Group size is a real knob. GQA-2 keeps more quality and saves less; GQA-8 saves more and risks slightly more loss on attention-heavy tasks. The sweet spot is empirical and model-dependent.
For models you don't train, you simply inherit whatever the architects chose. The value of the formula then is diagnostic: it tells you why your context limit and batch ceiling are where they are, and whether quantization can move them.

The one number to remember

Per-token KV cost — 2 · n_layers · n_kv_heads · head_dim · dtype_bytes — is the quantity that governs long-context serving. Memorize your model's value in KB/token and you can estimate, in your head, the max context and batch any GPU will hold.

So what is Grouped-Query Attention doing for long context?

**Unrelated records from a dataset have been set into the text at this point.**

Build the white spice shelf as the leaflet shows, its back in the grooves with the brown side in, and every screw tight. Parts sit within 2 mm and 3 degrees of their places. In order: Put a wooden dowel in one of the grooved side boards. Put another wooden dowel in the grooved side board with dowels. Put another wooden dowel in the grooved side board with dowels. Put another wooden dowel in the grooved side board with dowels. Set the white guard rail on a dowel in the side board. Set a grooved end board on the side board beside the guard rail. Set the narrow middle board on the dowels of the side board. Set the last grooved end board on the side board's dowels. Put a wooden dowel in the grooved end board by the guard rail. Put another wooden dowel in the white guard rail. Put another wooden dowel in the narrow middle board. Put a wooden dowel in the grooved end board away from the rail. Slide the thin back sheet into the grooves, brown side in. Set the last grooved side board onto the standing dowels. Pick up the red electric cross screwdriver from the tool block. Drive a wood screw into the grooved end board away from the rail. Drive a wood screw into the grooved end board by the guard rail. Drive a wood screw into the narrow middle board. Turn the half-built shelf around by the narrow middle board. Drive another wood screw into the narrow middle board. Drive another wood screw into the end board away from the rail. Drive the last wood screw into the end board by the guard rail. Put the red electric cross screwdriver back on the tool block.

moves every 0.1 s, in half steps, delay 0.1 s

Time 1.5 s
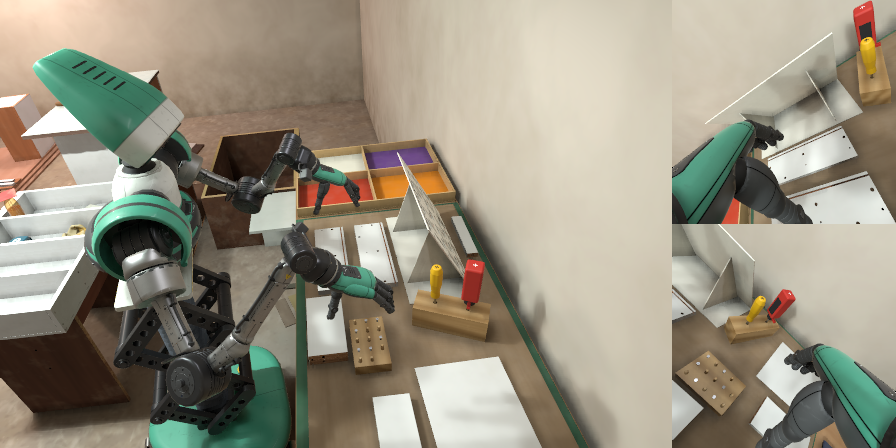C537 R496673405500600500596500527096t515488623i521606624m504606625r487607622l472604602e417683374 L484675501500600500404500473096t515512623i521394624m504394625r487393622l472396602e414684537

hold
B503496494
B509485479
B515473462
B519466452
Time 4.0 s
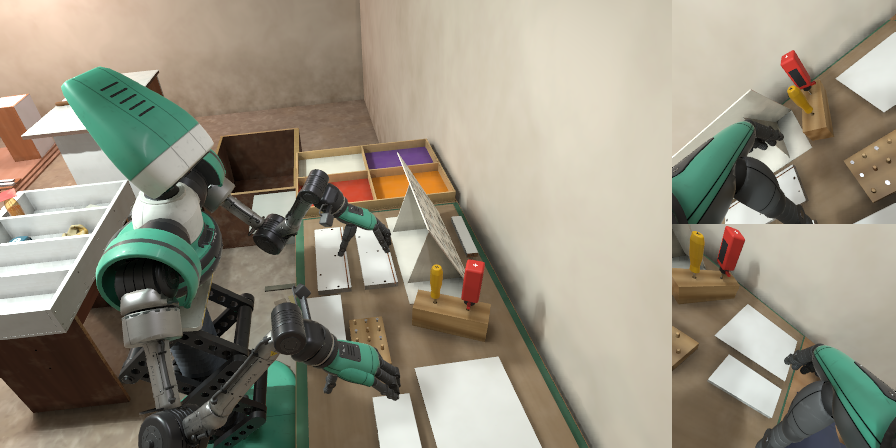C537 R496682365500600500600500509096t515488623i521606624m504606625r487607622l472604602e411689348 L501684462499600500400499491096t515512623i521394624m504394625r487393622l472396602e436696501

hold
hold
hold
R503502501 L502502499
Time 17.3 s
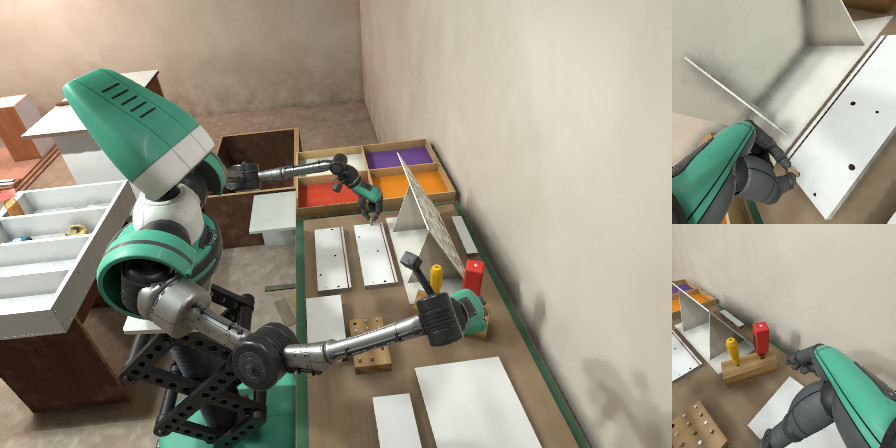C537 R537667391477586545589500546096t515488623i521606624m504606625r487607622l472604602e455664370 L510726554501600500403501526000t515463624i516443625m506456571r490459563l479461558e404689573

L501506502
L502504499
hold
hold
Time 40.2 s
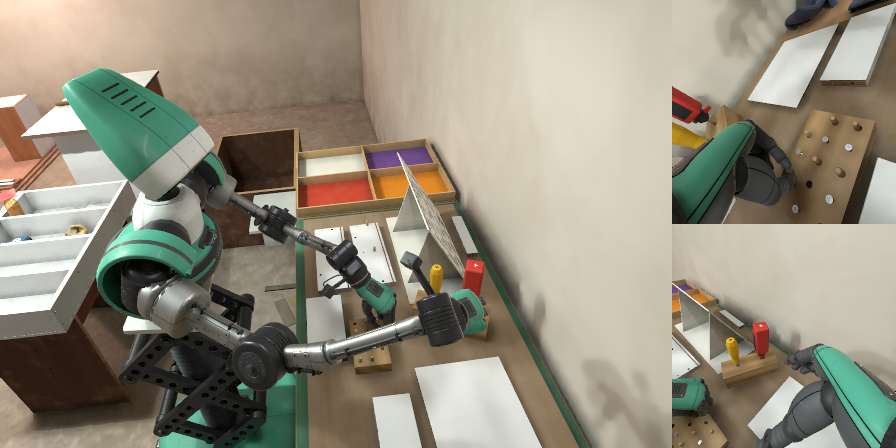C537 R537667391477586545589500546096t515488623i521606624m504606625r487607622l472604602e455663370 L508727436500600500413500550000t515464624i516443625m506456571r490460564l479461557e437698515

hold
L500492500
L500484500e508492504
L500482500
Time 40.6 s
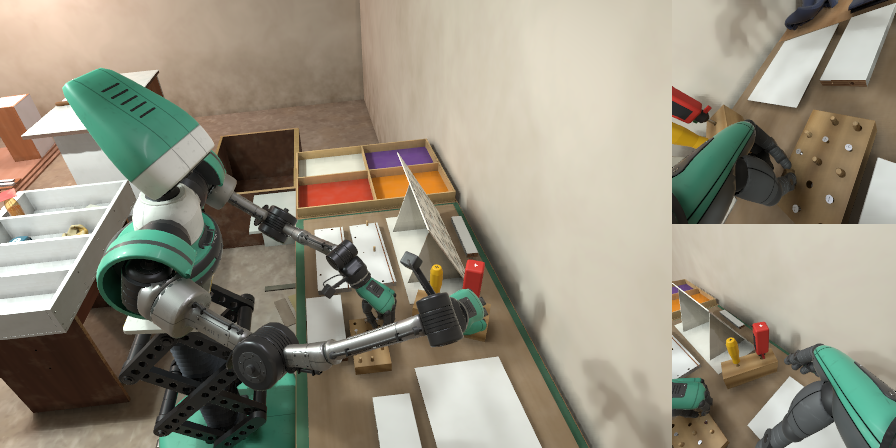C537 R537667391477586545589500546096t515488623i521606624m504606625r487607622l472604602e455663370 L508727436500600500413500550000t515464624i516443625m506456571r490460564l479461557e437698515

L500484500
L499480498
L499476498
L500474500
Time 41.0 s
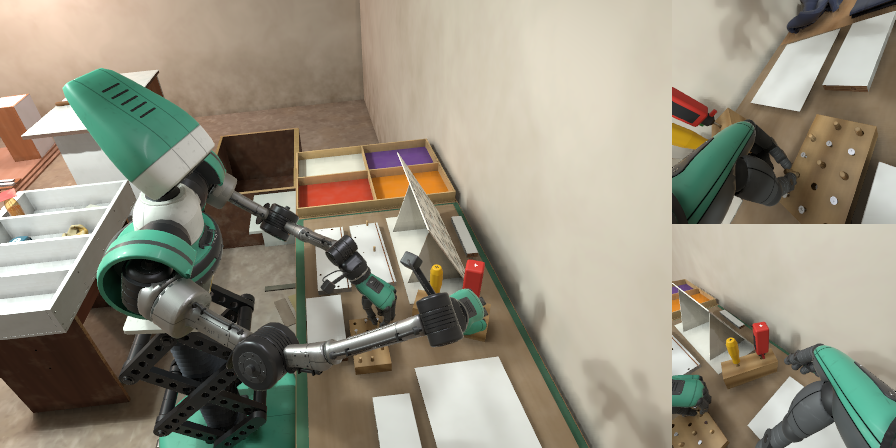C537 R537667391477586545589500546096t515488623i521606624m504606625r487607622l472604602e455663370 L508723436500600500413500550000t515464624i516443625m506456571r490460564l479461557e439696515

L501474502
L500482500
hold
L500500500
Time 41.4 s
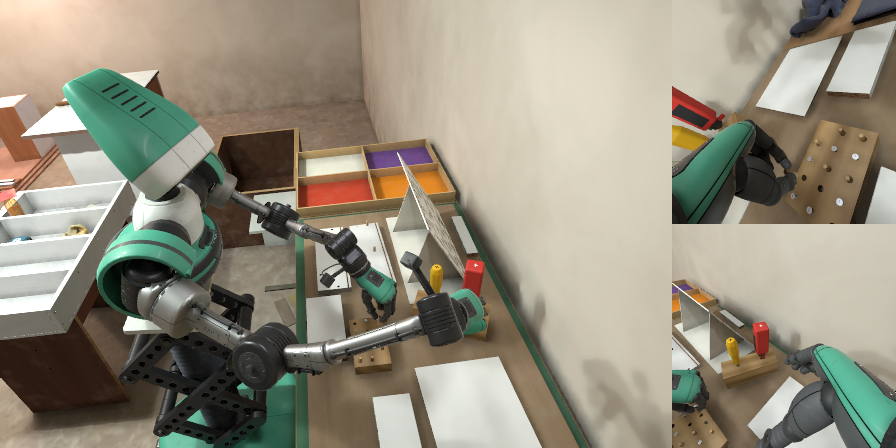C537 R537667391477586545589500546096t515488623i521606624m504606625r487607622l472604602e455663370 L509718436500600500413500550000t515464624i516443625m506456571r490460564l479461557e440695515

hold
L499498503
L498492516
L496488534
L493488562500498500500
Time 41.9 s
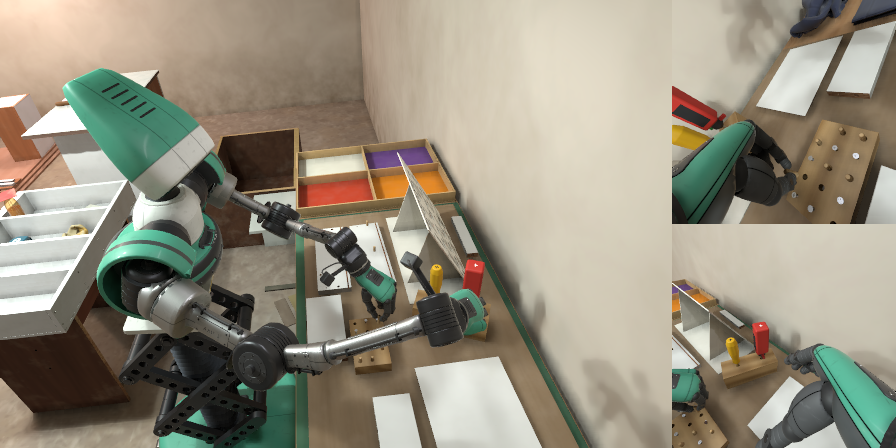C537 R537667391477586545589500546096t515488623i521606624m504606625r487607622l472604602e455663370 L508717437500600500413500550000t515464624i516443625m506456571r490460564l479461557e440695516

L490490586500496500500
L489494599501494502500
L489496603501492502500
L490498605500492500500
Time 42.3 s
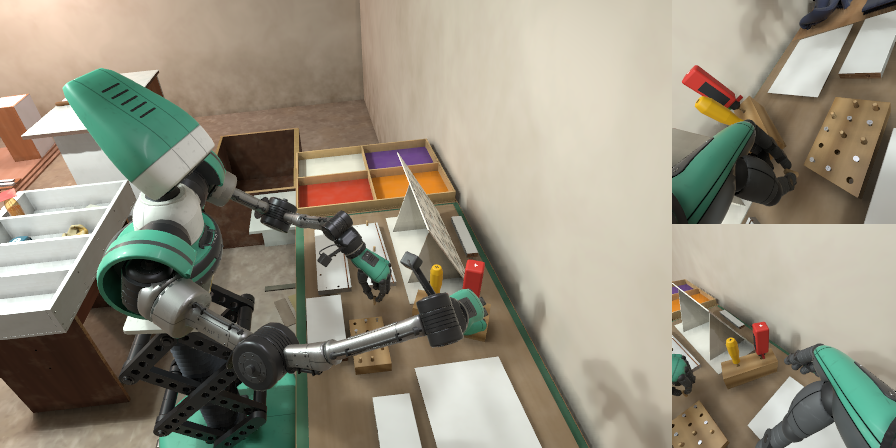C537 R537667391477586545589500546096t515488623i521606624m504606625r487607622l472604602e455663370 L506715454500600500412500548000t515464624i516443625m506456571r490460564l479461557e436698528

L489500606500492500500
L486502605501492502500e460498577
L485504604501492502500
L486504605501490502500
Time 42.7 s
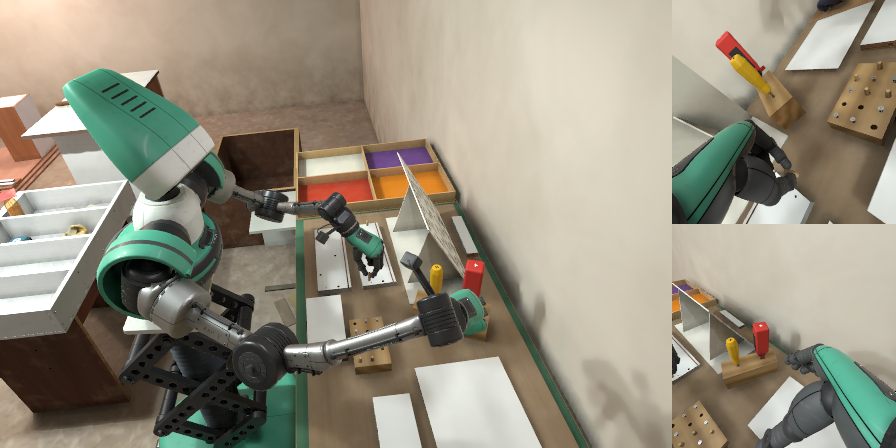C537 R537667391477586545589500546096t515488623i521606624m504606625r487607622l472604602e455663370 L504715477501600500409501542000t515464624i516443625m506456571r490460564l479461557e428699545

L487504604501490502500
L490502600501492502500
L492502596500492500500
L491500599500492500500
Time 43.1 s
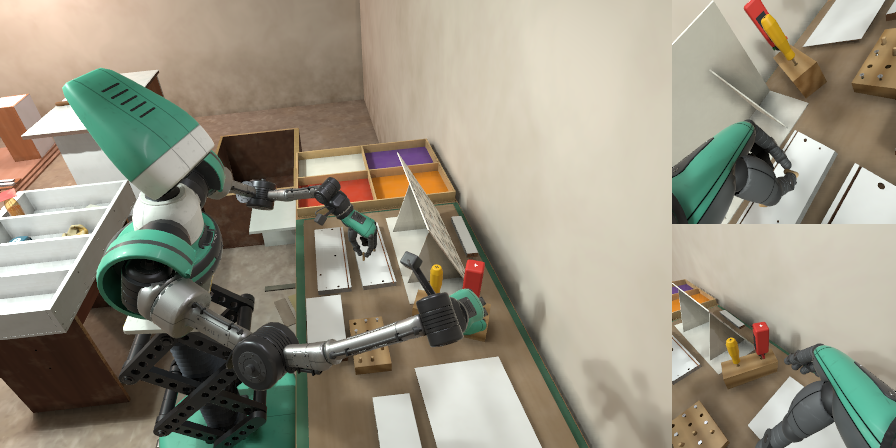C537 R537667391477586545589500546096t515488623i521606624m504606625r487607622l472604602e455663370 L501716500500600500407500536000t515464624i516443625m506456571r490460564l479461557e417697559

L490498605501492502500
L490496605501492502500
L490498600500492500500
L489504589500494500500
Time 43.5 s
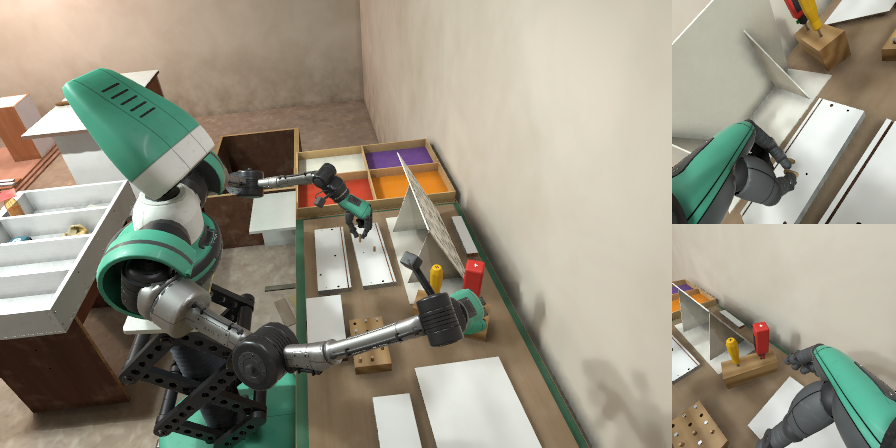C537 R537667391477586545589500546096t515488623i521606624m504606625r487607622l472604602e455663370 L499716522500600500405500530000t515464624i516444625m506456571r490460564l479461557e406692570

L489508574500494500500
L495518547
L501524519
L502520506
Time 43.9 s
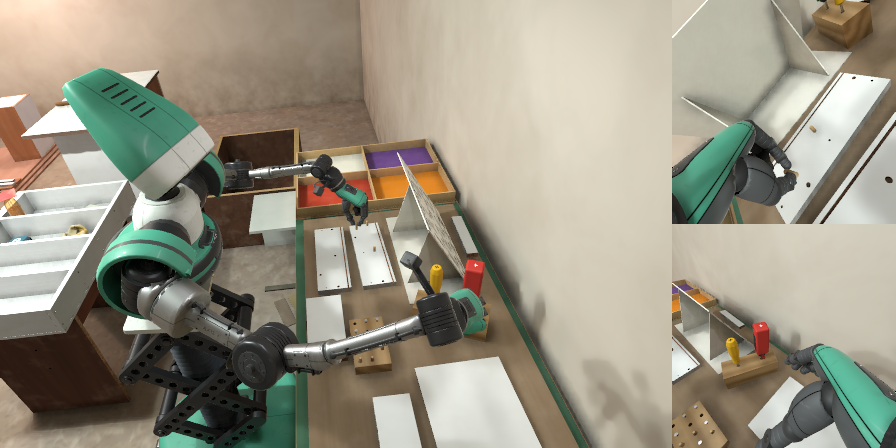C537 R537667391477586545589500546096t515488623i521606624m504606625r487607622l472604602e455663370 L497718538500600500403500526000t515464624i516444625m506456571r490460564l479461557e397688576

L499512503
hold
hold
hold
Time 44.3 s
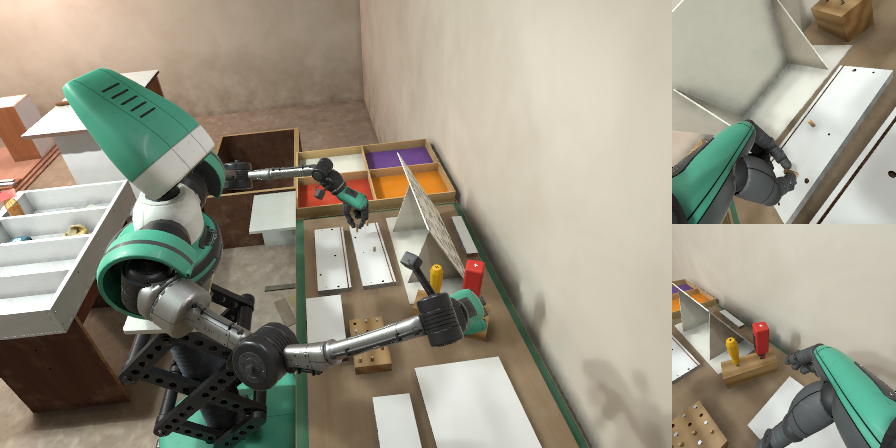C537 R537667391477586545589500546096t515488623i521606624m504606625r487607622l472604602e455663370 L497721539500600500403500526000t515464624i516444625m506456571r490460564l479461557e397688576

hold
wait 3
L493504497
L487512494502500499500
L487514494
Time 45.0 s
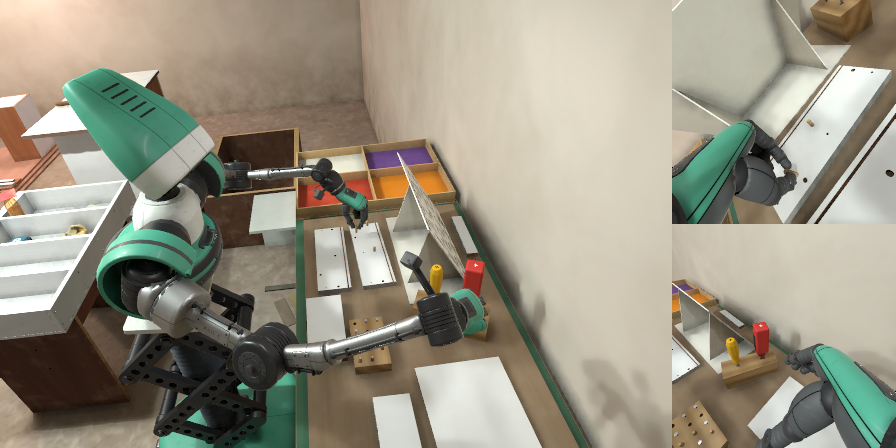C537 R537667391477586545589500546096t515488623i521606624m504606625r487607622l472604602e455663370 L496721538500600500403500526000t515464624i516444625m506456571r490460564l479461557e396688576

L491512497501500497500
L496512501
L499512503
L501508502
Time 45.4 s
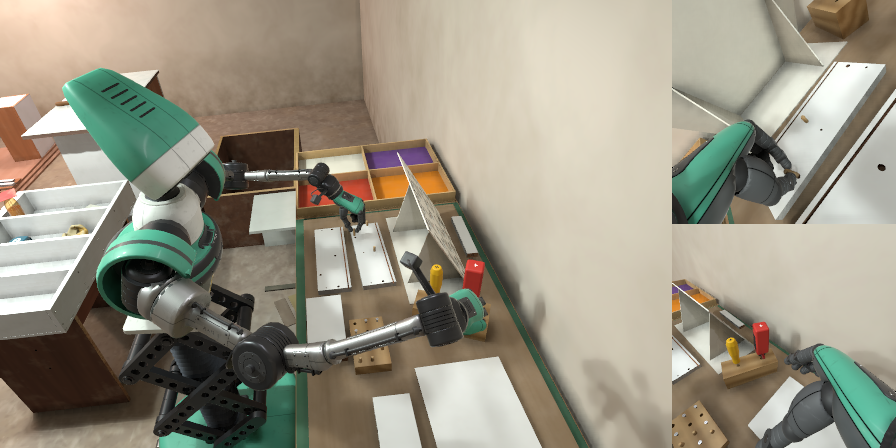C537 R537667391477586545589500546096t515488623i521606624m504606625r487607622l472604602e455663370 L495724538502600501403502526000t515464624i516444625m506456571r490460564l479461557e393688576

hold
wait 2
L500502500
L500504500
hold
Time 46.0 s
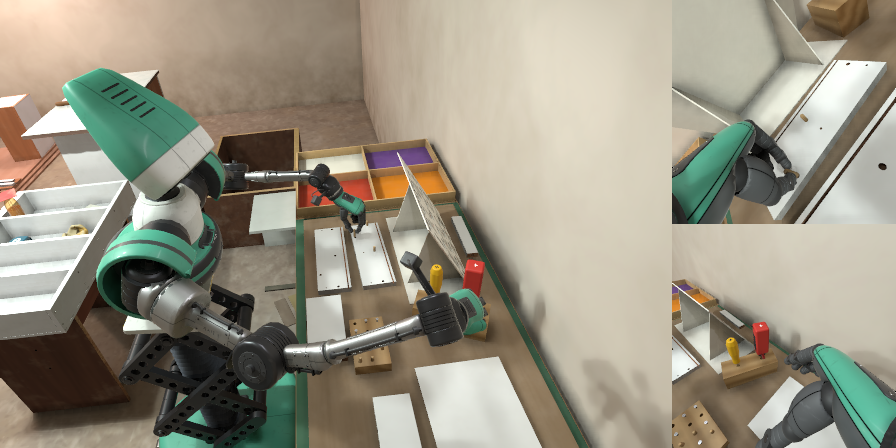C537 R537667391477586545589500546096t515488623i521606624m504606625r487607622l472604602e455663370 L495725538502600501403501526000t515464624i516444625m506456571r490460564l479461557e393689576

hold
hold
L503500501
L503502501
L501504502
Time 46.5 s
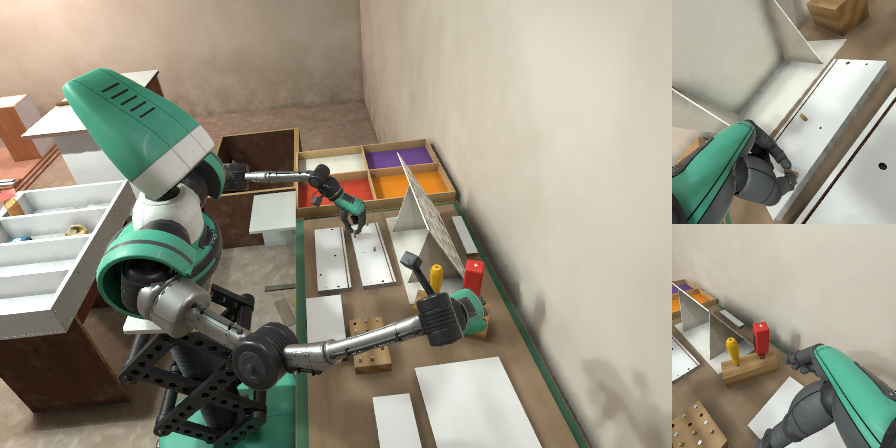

Grouped-Query Attention shrinks the KV cache — the per-token key/value state that decoding caches to avoid recomputation — by sharing one key/value head across a group of query heads, typically cutting cache size 4x to 8x with minimal quality loss. Because the KV cache, not the weights, dominates memory at long context, that reduction is what lets a model serve 128K-token windows and large concurrent batches on a fixed GPU. The size is exactly 2 · n_layers · n_kv_heads · head_dim · seq_len · batch · dtype_bytes, and GQA touches only n_kv_heads. Stack it with fp8 KV-cache quantization for another ~2x, validate on long-context retrieval, and you have the full memory budget for production long-context inference.